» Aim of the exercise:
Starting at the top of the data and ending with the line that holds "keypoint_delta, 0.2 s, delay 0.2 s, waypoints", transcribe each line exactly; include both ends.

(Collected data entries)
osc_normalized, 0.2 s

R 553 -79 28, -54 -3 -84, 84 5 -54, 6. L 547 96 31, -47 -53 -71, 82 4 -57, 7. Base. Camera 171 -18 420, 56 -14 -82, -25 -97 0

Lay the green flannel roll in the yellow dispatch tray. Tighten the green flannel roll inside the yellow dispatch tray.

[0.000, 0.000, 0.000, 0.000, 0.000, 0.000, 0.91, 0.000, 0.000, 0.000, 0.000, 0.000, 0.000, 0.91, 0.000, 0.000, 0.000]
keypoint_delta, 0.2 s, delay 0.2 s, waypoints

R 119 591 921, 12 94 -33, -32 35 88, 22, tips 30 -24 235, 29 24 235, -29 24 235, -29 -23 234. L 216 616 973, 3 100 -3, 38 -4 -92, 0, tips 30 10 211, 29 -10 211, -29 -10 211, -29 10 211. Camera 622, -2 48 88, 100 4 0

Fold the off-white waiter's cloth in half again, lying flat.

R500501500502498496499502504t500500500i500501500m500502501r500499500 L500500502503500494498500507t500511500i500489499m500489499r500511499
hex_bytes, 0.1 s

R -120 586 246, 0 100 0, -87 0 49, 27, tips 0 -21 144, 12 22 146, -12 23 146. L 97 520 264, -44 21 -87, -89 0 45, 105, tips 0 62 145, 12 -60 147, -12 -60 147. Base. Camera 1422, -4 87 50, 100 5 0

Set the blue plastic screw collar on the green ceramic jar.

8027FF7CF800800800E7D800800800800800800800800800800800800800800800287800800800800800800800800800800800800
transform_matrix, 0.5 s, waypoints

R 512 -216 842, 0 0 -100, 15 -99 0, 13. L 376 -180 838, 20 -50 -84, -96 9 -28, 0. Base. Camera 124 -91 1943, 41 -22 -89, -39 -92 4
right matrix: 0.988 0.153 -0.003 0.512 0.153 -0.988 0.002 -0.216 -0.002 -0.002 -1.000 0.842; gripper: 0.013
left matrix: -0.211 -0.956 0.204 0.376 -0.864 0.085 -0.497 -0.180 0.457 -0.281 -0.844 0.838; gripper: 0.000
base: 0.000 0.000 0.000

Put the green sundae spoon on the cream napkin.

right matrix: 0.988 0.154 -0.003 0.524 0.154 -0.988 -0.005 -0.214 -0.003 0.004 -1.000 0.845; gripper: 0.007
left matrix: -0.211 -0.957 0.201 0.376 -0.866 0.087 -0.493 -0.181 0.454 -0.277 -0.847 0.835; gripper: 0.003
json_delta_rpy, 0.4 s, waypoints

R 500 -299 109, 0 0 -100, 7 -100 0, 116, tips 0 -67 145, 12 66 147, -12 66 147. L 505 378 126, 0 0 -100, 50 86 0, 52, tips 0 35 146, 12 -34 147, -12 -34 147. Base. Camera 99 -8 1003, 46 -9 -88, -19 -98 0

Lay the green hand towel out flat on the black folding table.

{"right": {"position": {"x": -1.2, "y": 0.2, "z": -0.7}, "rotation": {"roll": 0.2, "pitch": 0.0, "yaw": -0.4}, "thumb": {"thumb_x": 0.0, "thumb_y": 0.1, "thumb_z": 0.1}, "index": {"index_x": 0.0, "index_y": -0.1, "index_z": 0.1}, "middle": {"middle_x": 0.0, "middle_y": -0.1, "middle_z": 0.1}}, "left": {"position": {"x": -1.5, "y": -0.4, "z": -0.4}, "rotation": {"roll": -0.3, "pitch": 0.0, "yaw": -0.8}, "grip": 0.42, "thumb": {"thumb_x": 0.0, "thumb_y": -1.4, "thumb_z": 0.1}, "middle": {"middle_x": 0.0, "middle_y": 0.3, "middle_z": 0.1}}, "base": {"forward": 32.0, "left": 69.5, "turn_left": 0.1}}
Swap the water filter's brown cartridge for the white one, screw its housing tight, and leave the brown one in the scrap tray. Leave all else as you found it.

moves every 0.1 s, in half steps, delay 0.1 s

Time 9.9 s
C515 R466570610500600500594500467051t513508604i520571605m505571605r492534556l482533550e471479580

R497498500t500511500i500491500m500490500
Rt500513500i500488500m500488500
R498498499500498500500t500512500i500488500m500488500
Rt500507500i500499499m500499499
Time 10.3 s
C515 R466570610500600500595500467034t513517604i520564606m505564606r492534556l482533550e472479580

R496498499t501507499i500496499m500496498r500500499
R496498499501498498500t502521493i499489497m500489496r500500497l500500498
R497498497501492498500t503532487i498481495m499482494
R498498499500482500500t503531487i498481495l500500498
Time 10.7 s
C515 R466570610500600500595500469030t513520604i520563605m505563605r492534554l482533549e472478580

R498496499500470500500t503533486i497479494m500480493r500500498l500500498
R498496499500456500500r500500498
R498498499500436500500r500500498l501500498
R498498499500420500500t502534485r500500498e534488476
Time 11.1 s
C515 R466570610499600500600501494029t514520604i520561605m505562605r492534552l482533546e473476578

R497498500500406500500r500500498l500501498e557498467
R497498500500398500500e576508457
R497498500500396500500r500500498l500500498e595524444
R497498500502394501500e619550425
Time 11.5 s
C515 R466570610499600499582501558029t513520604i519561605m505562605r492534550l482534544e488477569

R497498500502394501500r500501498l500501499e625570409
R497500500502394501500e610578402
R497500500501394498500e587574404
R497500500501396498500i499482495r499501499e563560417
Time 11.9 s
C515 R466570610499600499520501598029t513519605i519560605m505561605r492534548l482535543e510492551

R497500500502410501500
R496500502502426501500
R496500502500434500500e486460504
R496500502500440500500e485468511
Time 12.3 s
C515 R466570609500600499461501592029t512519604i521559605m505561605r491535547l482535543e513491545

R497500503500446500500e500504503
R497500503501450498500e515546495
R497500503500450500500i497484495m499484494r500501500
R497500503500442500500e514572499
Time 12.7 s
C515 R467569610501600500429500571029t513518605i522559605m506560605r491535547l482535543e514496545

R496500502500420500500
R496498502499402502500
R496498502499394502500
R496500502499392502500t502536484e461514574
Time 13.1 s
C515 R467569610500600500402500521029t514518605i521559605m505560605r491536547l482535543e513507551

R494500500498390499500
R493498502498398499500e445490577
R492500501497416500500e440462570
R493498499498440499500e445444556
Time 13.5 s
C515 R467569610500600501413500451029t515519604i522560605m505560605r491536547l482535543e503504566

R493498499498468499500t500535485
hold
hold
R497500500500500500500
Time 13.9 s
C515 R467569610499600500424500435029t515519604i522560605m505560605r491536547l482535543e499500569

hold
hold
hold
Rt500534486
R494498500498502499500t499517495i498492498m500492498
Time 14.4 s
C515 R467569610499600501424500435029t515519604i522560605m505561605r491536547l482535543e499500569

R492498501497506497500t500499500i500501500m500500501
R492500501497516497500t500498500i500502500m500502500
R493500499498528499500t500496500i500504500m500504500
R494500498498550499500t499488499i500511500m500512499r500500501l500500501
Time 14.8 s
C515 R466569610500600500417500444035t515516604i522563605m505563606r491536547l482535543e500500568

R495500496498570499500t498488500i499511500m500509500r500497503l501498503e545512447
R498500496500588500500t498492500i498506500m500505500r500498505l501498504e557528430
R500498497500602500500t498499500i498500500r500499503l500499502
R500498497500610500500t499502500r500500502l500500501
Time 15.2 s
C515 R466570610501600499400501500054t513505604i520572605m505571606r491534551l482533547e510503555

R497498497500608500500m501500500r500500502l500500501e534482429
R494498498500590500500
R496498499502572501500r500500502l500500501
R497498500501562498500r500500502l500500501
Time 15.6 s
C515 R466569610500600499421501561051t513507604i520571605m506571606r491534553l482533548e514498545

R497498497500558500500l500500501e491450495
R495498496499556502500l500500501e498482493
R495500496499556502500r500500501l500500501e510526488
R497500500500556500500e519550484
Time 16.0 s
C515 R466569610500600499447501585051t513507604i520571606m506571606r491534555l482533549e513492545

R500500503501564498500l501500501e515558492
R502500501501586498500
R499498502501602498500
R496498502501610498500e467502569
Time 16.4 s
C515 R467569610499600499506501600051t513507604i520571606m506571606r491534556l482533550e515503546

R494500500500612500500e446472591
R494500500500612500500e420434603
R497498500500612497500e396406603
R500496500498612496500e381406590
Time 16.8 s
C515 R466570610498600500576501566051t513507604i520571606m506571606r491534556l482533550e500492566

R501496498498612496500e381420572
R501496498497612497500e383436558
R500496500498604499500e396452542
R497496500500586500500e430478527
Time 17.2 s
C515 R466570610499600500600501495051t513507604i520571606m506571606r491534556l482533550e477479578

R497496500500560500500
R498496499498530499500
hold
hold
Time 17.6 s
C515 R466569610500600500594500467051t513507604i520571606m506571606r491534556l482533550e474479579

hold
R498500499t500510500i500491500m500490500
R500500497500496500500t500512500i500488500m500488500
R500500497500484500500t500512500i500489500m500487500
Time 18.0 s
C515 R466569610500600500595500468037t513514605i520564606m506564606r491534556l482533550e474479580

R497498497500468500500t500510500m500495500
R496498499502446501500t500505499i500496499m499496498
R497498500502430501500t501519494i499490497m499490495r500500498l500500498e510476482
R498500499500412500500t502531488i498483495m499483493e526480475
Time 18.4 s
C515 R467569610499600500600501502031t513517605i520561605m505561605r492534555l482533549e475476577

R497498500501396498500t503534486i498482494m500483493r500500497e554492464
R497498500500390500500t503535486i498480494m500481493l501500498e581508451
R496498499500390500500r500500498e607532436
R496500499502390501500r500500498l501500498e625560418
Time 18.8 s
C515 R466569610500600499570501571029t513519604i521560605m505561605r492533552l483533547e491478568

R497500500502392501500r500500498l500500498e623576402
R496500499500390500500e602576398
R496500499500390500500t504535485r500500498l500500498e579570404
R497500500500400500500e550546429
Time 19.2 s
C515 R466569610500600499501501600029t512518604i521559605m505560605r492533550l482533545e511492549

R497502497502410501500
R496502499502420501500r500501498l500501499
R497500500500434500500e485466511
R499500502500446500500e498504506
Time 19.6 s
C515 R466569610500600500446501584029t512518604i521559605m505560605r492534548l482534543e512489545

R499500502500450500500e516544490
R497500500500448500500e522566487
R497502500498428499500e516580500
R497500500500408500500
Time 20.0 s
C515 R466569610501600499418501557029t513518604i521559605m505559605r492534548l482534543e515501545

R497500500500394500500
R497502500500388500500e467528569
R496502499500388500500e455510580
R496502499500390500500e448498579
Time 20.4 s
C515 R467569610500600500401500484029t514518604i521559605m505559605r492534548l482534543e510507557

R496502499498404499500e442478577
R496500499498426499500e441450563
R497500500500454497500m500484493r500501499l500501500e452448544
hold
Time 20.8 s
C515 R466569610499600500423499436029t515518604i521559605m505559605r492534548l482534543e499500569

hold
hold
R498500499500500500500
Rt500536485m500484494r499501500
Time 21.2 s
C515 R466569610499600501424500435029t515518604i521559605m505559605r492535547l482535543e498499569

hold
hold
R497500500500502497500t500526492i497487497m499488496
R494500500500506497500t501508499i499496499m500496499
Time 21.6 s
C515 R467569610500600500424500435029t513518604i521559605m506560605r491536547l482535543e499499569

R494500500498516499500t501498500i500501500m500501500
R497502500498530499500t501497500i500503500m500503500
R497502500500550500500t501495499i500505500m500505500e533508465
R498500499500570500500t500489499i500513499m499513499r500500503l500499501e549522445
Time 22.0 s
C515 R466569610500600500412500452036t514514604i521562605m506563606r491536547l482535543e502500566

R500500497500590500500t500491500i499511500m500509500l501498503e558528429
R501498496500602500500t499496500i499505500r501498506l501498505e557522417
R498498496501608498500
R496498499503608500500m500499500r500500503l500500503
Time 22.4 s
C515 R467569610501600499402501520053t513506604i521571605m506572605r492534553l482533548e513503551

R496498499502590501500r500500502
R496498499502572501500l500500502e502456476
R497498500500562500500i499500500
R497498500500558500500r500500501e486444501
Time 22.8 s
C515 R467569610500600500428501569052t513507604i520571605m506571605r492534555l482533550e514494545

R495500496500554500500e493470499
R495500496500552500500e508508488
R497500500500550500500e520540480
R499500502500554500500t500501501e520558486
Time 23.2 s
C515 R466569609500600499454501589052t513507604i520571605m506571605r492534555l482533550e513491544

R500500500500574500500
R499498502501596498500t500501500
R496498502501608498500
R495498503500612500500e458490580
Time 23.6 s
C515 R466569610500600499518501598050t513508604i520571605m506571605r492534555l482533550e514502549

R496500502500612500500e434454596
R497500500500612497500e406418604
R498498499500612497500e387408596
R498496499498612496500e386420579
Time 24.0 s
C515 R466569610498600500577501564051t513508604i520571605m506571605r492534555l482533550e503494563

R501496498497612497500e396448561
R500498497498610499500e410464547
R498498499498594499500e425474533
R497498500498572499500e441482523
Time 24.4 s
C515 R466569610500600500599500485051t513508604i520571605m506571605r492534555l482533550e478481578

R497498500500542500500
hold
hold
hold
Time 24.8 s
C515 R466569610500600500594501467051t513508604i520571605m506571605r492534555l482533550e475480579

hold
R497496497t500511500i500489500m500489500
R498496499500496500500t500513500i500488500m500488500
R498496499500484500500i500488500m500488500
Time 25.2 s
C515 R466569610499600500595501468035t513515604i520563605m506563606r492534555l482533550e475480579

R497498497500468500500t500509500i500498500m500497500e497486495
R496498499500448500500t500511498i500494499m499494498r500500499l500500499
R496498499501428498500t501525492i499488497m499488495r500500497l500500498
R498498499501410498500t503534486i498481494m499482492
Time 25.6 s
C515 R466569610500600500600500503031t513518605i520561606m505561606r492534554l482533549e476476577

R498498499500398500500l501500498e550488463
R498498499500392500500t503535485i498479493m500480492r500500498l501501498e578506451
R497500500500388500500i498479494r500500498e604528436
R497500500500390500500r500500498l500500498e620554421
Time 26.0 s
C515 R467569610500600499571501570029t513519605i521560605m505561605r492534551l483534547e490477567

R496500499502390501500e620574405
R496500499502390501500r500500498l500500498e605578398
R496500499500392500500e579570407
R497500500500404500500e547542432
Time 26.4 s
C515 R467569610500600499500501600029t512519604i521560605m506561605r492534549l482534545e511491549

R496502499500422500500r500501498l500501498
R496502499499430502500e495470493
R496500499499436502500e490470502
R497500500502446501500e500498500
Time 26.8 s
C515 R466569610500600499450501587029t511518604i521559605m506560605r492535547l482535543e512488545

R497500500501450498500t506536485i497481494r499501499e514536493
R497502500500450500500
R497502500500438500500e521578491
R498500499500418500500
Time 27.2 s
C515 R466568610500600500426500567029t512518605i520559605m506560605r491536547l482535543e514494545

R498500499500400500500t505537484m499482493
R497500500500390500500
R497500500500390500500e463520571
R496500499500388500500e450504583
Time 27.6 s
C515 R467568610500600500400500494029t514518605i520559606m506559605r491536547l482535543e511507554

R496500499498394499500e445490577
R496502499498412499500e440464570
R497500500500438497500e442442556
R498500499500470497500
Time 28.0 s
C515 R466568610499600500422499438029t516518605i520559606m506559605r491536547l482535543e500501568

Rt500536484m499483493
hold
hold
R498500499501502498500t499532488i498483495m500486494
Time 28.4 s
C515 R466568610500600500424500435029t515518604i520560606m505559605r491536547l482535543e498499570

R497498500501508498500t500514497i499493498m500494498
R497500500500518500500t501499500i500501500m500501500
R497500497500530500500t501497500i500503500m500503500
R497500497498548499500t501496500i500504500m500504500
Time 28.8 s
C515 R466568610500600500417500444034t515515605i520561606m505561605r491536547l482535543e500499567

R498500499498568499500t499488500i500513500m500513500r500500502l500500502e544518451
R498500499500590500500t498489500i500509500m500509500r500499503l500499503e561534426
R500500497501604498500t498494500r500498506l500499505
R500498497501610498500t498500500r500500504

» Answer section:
osc_normalized, 0.2 s

R 553 -79 28, -54 -3 -84, 84 5 -54, 6. L 547 96 31, -47 -53 -71, 82 4 -57, 7. Base. Camera 171 -18 420, 56 -14 -82, -25 -97 0

Lay the green flannel roll in the yellow dispatch tray. Tighten the green flannel roll inside the yellow dispatch tray.

[0.000, 0.000, 0.000, 0.000, 0.000, 0.000, 0.91, 0.000, 0.000, 0.000, 0.000, 0.000, 0.000, 0.91, 0.000, 0.000, 0.000]
keypoint_delta, 0.2 s, delay 0.2 s, waypoints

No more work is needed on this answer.